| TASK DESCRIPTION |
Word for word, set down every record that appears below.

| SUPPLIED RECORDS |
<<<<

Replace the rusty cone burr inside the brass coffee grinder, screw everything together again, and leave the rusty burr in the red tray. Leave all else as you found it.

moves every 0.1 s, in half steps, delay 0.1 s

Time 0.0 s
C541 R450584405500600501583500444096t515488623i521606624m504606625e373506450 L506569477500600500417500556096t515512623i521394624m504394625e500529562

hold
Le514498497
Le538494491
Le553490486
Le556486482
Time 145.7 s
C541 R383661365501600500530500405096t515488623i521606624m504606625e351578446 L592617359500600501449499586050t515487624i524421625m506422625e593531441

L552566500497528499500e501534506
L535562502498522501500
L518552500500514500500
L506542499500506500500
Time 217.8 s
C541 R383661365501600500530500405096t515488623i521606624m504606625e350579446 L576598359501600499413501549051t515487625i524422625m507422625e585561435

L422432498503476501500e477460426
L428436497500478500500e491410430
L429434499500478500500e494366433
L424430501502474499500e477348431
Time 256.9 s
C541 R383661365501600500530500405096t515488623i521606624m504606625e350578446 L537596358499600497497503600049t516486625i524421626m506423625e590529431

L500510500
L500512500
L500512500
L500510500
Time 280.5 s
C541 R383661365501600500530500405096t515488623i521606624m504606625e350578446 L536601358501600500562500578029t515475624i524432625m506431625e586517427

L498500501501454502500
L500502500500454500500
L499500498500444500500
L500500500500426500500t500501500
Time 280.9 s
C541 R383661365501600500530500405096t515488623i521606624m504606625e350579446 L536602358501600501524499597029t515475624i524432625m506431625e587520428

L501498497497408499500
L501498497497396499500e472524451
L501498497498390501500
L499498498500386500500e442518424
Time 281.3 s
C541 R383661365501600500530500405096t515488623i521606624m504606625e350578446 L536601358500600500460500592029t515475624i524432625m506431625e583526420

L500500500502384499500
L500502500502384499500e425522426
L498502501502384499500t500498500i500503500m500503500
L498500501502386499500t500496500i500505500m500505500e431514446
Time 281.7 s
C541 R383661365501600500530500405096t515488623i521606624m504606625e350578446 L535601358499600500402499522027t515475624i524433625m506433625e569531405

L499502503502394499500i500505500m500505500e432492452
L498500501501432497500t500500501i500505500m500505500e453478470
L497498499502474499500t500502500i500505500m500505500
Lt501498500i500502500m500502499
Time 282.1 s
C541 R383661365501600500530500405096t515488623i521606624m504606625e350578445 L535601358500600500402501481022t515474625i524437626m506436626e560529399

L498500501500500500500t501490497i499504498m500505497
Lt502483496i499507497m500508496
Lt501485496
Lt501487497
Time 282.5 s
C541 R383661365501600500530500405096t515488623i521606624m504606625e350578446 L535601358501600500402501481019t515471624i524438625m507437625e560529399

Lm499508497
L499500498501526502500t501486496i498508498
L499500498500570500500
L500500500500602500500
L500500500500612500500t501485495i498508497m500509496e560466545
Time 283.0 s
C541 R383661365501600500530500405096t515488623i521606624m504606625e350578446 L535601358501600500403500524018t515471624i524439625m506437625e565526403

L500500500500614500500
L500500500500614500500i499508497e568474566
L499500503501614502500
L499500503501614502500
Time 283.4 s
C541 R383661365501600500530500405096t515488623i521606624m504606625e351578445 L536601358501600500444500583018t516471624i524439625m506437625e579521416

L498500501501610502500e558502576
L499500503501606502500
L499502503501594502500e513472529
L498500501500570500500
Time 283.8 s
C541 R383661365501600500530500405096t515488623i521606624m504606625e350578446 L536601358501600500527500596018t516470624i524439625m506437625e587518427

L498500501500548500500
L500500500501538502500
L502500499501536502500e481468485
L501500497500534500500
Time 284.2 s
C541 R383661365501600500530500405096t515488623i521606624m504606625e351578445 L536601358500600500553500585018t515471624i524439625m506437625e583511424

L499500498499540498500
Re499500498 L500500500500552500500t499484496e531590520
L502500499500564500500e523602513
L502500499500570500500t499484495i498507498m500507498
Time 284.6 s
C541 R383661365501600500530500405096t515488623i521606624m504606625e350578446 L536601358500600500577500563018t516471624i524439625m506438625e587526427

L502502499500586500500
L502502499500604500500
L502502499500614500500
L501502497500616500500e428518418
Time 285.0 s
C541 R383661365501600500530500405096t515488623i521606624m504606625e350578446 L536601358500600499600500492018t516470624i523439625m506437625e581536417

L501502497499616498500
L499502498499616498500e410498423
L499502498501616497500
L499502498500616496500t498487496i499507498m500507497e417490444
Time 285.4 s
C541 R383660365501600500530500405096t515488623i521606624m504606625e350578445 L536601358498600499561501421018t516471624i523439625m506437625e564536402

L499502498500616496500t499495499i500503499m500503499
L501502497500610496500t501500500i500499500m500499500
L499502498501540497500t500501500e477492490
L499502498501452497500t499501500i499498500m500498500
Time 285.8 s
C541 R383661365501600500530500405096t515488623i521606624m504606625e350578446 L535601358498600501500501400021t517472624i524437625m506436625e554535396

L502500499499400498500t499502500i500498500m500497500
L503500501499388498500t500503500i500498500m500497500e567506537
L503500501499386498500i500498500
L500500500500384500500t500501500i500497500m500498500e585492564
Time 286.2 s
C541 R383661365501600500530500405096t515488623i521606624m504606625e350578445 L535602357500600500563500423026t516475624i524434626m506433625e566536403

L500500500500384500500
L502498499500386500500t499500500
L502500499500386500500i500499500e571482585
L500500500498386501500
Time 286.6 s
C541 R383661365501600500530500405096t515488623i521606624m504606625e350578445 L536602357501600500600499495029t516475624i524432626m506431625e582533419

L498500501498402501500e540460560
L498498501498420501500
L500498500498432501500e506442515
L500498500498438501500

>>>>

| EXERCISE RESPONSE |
Replace the rusty cone burr inside the brass coffee grinder, screw everything together again, and leave the rusty burr in the red tray. Leave all else as you found it.

moves every 0.1 s, in half steps, delay 0.1 s

Time 0.0 s
C541 R450584405500600501583500444096t515488623i521606624m504606625e373506450 L506569477500600500417500556096t515512623i521394624m504394625e500529562

hold
Le514498497
Le538494491
Le553490486
Le556486482
Time 145.7 s
C541 R383661365501600500530500405096t515488623i521606624m504606625e351578446 L592617359500600501449499586050t515487624i524421625m506422625e593531441

L552566500497528499500e501534506
L535562502498522501500
L518552500500514500500
L506542499500506500500
Time 217.8 s
C541 R383661365501600500530500405096t515488623i521606624m504606625e350579446 L576598359501600499413501549051t515487625i524422625m507422625e585561435

L422432498503476501500e477460426
L428436497500478500500e491410430
L429434499500478500500e494366433
L424430501502474499500e477348431
Time 256.9 s
C541 R383661365501600500530500405096t515488623i521606624m504606625e350578446 L537596358499600497497503600049t516486625i524421626m506423625e590529431

L500510500
L500512500
L500512500
L500510500
Time 280.5 s
C541 R383661365501600500530500405096t515488623i521606624m504606625e350578446 L536601358501600500562500578029t515475624i524432625m506431625e586517427

L498500501501454502500
L500502500500454500500
L499500498500444500500
L500500500500426500500t500501500
Time 280.9 s
C541 R383661365501600500530500405096t515488623i521606624m504606625e350579446 L536602358501600501524499597029t515475624i524432625m506431625e587520428

L501498497497408499500
L501498497497396499500e472524451
L501498497498390501500
L499498498500386500500e442518424
Time 281.3 s
C541 R383661365501600500530500405096t515488623i521606624m504606625e350578446 L536601358500600500460500592029t515475624i524432625m506431625e583526420

L500500500502384499500
L500502500502384499500e425522426
L498502501502384499500t500498500i500503500m500503500
L498500501502386499500t500496500i500505500m500505500e431514446
Time 281.7 s
C541 R383661365501600500530500405096t515488623i521606624m504606625e350578446 L535601358499600500402499522027t515475624i524433625m506433625e569531405

L499502503502394499500i500505500m500505500e432492452
L498500501501432497500t500500501i500505500m500505500e453478470
L497498499502474499500t500502500i500505500m500505500
Lt501498500i500502500m500502499
Time 282.1 s
C541 R383661365501600500530500405096t515488623i521606624m504606625e350578445 L535601358500600500402501481022t515474625i524437626m506436626e560529399

L498500501500500500500t501490497i499504498m500505497
Lt502483496i499507497m500508496
Lt501485496
Lt501487497
Time 282.5 s
C541 R383661365501600500530500405096t515488623i521606624m504606625e350578446 L535601358501600500402501481019t515471624i524438625m507437625e560529399

Lm499508497
L499500498501526502500t501486496i498508498
L499500498500570500500
L500500500500602500500
L500500500500612500500t501485495i498508497m500509496e560466545
Time 283.0 s
C541 R383661365501600500530500405096t515488623i521606624m504606625e350578446 L535601358501600500403500524018t515471624i524439625m506437625e565526403

L500500500500614500500
L500500500500614500500i499508497e568474566
L499500503501614502500
L499500503501614502500
Time 283.4 s
C541 R383661365501600500530500405096t515488623i521606624m504606625e351578445 L536601358501600500444500583018t516471624i524439625m506437625e579521416

L498500501501610502500e558502576
L499500503501606502500
L499502503501594502500e513472529
L498500501500570500500
Time 283.8 s
C541 R383661365501600500530500405096t515488623i521606624m504606625e350578446 L536601358501600500527500596018t516470624i524439625m506437625e587518427

L498500501500548500500
L500500500501538502500
L502500499501536502500e481468485
L501500497500534500500
Time 284.2 s
C541 R383661365501600500530500405096t515488623i521606624m504606625e351578445 L536601358500600500553500585018t515471624i524439625m506437625e583511424

L499500498499540498500
Re499500498 L500500500500552500500t499484496e531590520
L502500499500564500500e523602513
L502500499500570500500t499484495i498507498m500507498
Time 284.6 s
C541 R383661365501600500530500405096t515488623i521606624m504606625e350578446 L536601358500600500577500563018t516471624i524439625m506438625e587526427

L502502499500586500500
L502502499500604500500
L502502499500614500500
L501502497500616500500e428518418
Time 285.0 s
C541 R383661365501600500530500405096t515488623i521606624m504606625e350578446 L536601358500600499600500492018t516470624i523439625m506437625e581536417

L501502497499616498500
L499502498499616498500e410498423
L499502498501616497500
L499502498500616496500t498487496i499507498m500507497e417490444
Time 285.4 s
C541 R383660365501600500530500405096t515488623i521606624m504606625e350578445 L536601358498600499561501421018t516471624i523439625m506437625e564536402

L499502498500616496500t499495499i500503499m500503499
L501502497500610496500t501500500i500499500m500499500
L499502498501540497500t500501500e477492490
L499502498501452497500t499501500i499498500m500498500
Time 285.8 s
C541 R383661365501600500530500405096t515488623i521606624m504606625e350578446 L535601358498600501500501400021t517472624i524437625m506436625e554535396

L502500499499400498500t499502500i500498500m500497500
L503500501499388498500t500503500i500498500m500497500e567506537
L503500501499386498500i500498500
L500500500500384500500t500501500i500497500m500498500e585492564
Time 286.2 s
C541 R383661365501600500530500405096t515488623i521606624m504606625e350578445 L535602357500600500563500423026t516475624i524434626m506433625e566536403

L500500500500384500500
L502498499500386500500t499500500
L502500499500386500500i500499500e571482585
L500500500498386501500
Time 286.6 s
C541 R383661365501600500530500405096t515488623i521606624m504606625e350578445 L536602357501600500600499495029t516475624i524432626m506431625e582533419

L498500501498402501500e540460560
L498498501498420501500
L500498500498432501500e506442515
L500498500498438501500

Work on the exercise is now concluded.